Most of the time, I learn about Mrs. Lion’s plans for me here in the blog. She seems to prefer communicating publicly. You learn about what’s next for me at the same time I do. I suppose there’s nothing wrong with that. It’s just a little odd that her most intimate communications are written here where everyone can see them. Our sex life is public.

In general, that works for me. It’s better than silence. When Mrs. Lioln wasn’t providing coming attractions here, she wasn’t saying anything to me in private either. It’s very sexy when she tells me what she is going to do to me. It’s more arousing when she tells me before she tells you. She’s been very reluctant to say, or write, too much. She doesn’t want to promise something she won’t be able to deliver. For example, she wrote that I needed a “just because” spanking and/or an orgasm. She was too tired to deliver either. Of course, the possible orgasm being missed was disappointing. It was also completely understandable. I’m not upset.

I am most certainly fine about missing the spanking. I recognize that I need them for both punishments and as a reminder to behave. It doesn’t mean I have to like them. I don’t. I also have to admit that after a ten-minute spanking, I will have sore spots for three or four days. Every time I sit down, I’m reminded that it would be truly horrible to get a fresh spanking on my sore bottom. I know that Lioness 4.0 has no problem at all spanking an already-sore bottom.

I don’t think she plans the interval between “just because” spankings. She delivers them when she decides it’s time. I suppose she can gauge their effectiveness by noting whether I need correction between them. It makes sense that these preventative spankings’ purpose is to keep me aware of the consequences of being naughty. I have to admit that my memory of just how much I hate being punished fades over time. I don’t forget, but concern about being punished stops being front of mind.

The need for regular spanking is no different than the need for ejaculation. Both are basic forms of attention provided by my lioness.
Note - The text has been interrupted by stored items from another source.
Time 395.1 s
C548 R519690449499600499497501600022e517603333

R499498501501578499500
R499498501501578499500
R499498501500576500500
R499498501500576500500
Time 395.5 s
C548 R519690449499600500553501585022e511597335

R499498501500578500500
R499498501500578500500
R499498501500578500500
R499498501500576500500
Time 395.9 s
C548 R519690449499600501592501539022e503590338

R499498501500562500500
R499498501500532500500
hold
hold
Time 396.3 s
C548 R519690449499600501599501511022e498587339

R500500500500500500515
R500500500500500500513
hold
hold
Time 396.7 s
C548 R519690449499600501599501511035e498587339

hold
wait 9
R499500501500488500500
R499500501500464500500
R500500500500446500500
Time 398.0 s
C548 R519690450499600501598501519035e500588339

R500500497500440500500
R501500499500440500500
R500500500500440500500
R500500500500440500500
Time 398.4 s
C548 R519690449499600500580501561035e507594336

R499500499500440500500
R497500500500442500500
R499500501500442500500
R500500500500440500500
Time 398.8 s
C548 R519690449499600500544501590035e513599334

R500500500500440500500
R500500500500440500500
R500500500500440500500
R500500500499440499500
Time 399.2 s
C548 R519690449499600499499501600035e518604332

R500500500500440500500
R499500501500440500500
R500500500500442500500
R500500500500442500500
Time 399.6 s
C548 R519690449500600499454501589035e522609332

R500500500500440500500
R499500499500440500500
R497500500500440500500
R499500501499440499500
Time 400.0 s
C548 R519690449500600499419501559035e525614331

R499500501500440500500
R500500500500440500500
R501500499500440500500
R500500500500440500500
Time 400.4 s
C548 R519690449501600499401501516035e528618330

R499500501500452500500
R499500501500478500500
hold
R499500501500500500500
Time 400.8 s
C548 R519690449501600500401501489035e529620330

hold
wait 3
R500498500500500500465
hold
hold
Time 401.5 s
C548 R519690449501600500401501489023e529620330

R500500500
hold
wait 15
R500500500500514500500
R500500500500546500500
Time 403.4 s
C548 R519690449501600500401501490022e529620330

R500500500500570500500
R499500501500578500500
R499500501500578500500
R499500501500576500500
They have different purposes, of course, but the reason to deliver them regularly is the same. Both reinforce her role. We learned by experience that if she doesn’t spank me regularly, she will also stop observing and punishing offenses. That’s a key benefit for her. Keeping the time between spankings relatively short not only keeps me on my best behavior but also reminds her of her role as my disciplining wife.

Sex is no different. I love and need regular sexual activity. Most of the time, it’s teasing. I’ve been trained not to expect orgasm every time she stimulates my penis. I know that eventually, she will let me ejaculate—failure to provide regular teasing results in “forgetting” sex.  Since Mrs. Lion isn’t interested in sex for herself, not providing regular activity will cause her to forget I need it. She has no internal pressure to have sex. That means providing sex for me is a habit the same as including spanking in our marriage. Use it or lose it.

3 Comments

  1. It’s good that you have such a source of information. So you know everything in advance and understand what you need to prepare for. Otherwise, she could not say something, or forget to say, or not want to say ..

    1. Author

      Anticipation is big fun.

  2. I think sometimes the expectation of punishment is worse than the punishment itself.